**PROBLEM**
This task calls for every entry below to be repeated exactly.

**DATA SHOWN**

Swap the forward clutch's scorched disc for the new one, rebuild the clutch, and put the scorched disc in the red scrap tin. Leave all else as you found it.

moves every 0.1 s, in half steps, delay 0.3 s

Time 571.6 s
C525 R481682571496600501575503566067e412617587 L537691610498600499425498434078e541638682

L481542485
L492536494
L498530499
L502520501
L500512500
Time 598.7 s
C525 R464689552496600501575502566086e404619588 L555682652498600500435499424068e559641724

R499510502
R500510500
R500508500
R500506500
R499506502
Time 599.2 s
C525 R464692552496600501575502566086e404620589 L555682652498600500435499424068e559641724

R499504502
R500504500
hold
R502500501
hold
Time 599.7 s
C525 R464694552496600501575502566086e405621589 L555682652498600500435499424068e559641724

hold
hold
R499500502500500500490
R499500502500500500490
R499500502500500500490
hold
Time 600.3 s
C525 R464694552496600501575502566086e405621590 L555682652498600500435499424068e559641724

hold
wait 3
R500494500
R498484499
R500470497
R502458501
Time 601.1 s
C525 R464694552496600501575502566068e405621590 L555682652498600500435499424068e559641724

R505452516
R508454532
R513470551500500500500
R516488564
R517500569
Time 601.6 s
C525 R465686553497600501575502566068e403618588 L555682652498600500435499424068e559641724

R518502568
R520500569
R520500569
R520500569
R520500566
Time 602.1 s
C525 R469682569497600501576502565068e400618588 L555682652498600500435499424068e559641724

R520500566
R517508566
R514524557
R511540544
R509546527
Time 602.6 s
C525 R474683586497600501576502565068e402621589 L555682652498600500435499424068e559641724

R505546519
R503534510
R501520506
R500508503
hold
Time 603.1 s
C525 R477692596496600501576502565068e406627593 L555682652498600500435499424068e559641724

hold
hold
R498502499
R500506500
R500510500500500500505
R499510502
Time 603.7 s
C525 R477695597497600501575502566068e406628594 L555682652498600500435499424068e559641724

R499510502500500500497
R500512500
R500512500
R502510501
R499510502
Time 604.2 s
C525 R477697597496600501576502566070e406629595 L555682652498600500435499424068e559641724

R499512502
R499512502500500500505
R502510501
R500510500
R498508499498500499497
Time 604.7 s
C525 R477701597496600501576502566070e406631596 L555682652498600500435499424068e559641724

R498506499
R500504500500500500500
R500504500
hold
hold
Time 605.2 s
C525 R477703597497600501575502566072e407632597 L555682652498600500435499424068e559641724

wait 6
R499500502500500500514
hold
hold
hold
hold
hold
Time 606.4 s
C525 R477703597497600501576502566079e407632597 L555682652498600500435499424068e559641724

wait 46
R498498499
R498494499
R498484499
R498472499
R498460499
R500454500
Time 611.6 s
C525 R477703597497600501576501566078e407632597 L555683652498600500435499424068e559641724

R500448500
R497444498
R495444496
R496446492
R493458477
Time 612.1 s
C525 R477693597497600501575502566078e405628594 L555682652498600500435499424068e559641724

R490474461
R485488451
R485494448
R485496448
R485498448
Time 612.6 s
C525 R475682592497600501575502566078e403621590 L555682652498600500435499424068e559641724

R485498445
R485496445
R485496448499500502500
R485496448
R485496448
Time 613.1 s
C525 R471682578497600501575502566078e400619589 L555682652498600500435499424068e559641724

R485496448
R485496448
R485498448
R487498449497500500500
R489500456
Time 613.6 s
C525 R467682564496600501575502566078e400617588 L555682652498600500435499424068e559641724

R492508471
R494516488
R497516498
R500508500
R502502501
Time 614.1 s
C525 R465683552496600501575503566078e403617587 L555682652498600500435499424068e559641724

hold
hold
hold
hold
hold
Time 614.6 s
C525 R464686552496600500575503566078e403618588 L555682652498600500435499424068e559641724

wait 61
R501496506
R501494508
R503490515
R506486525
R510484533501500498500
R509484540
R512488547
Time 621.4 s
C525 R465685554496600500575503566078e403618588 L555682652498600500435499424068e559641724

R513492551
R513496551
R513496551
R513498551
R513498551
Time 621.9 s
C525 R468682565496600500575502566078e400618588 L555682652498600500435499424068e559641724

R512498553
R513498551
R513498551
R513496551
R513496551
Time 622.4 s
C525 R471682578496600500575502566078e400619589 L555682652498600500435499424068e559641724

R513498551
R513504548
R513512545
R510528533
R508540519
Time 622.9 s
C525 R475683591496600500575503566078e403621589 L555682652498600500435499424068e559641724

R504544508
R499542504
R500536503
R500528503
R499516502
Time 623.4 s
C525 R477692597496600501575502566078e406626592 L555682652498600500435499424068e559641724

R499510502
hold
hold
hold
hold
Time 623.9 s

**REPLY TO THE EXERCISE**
Swap the forward clutch's scorched disc for the new one, rebuild the clutch, and put the scorched disc in the red scrap tin. Leave all else as you found it.

moves every 0.1 s, in half steps, delay 0.3 s

Time 571.6 s
C525 R481682571496600501575503566067e412617587 L537691610498600499425498434078e541638682

L481542485
L492536494
L498530499
L502520501
L500512500
Time 598.7 s
C525 R464689552496600501575502566086e404619588 L555682652498600500435499424068e559641724

R499510502
R500510500
R500508500
R500506500
R499506502
Time 599.2 s
C525 R464692552496600501575502566086e404620589 L555682652498600500435499424068e559641724

R499504502
R500504500
hold
R502500501
hold
Time 599.7 s
C525 R464694552496600501575502566086e405621589 L555682652498600500435499424068e559641724

hold
hold
R499500502500500500490
R499500502500500500490
R499500502500500500490
hold
Time 600.3 s
C525 R464694552496600501575502566086e405621590 L555682652498600500435499424068e559641724

hold
wait 3
R500494500
R498484499
R500470497
R502458501
Time 601.1 s
C525 R464694552496600501575502566068e405621590 L555682652498600500435499424068e559641724

R505452516
R508454532
R513470551500500500500
R516488564
R517500569
Time 601.6 s
C525 R465686553497600501575502566068e403618588 L555682652498600500435499424068e559641724

R518502568
R520500569
R520500569
R520500569
R520500566
Time 602.1 s
C525 R469682569497600501576502565068e400618588 L555682652498600500435499424068e559641724

R520500566
R517508566
R514524557
R511540544
R509546527
Time 602.6 s
C525 R474683586497600501576502565068e402621589 L555682652498600500435499424068e559641724

R505546519
R503534510
R501520506
R500508503
hold
Time 603.1 s
C525 R477692596496600501576502565068e406627593 L555682652498600500435499424068e559641724

hold
hold
R498502499
R500506500
R500510500500500500505
R499510502
Time 603.7 s
C525 R477695597497600501575502566068e406628594 L555682652498600500435499424068e559641724

R499510502500500500497
R500512500
R500512500
R502510501
R499510502
Time 604.2 s
C525 R477697597496600501576502566070e406629595 L555682652498600500435499424068e559641724

R499512502
R499512502500500500505
R502510501
R500510500
R498508499498500499497
Time 604.7 s
C525 R477701597496600501576502566070e406631596 L555682652498600500435499424068e559641724

R498506499
R500504500500500500500
R500504500
hold
hold
Time 605.2 s
C525 R477703597497600501575502566072e407632597 L555682652498600500435499424068e559641724

wait 6
R499500502500500500514
hold
hold
hold
hold
hold
Time 606.4 s
C525 R477703597497600501576502566079e407632597 L555682652498600500435499424068e559641724

wait 46
R498498499
R498494499
R498484499
R498472499
R498460499
R500454500
Time 611.6 s
C525 R477703597497600501576501566078e407632597 L555683652498600500435499424068e559641724

R500448500
R497444498
R495444496
R496446492
R493458477
Time 612.1 s
C525 R477693597497600501575502566078e405628594 L555682652498600500435499424068e559641724

R490474461
R485488451
R485494448
R485496448
R485498448
Time 612.6 s
C525 R475682592497600501575502566078e403621590 L555682652498600500435499424068e559641724

R485498445
R485496445
R485496448499500502500
R485496448
R485496448
Time 613.1 s
C525 R471682578497600501575502566078e400619589 L555682652498600500435499424068e559641724

R485496448
R485496448
R485498448
R487498449497500500500
R489500456
Time 613.6 s
C525 R467682564496600501575502566078e400617588 L555682652498600500435499424068e559641724

R492508471
R494516488
R497516498
R500508500
R502502501
Time 614.1 s
C525 R465683552496600501575503566078e403617587 L555682652498600500435499424068e559641724

hold
hold
hold
hold
hold
Time 614.6 s
C525 R464686552496600500575503566078e403618588 L555682652498600500435499424068e559641724

wait 61
R501496506
R501494508
R503490515
R506486525
R510484533501500498500
R509484540
R512488547
Time 621.4 s
C525 R465685554496600500575503566078e403618588 L555682652498600500435499424068e559641724

R513492551
R513496551
R513496551
R513498551
R513498551
Time 621.9 s
C525 R468682565496600500575502566078e400618588 L555682652498600500435499424068e559641724

R512498553
R513498551
R513498551
R513496551
R513496551
Time 622.4 s
C525 R471682578496600500575502566078e400619589 L555682652498600500435499424068e559641724

R513498551
R513504548
R513512545
R510528533
R508540519
Time 622.9 s
C525 R475683591496600500575503566078e403621589 L555682652498600500435499424068e559641724

R504544508
R499542504
R500536503
R500528503
R499516502
Time 623.4 s
C525 R477692597496600501575502566078e406626592 L555682652498600500435499424068e559641724

R499510502
hold
hold
hold
hold
Time 623.9 s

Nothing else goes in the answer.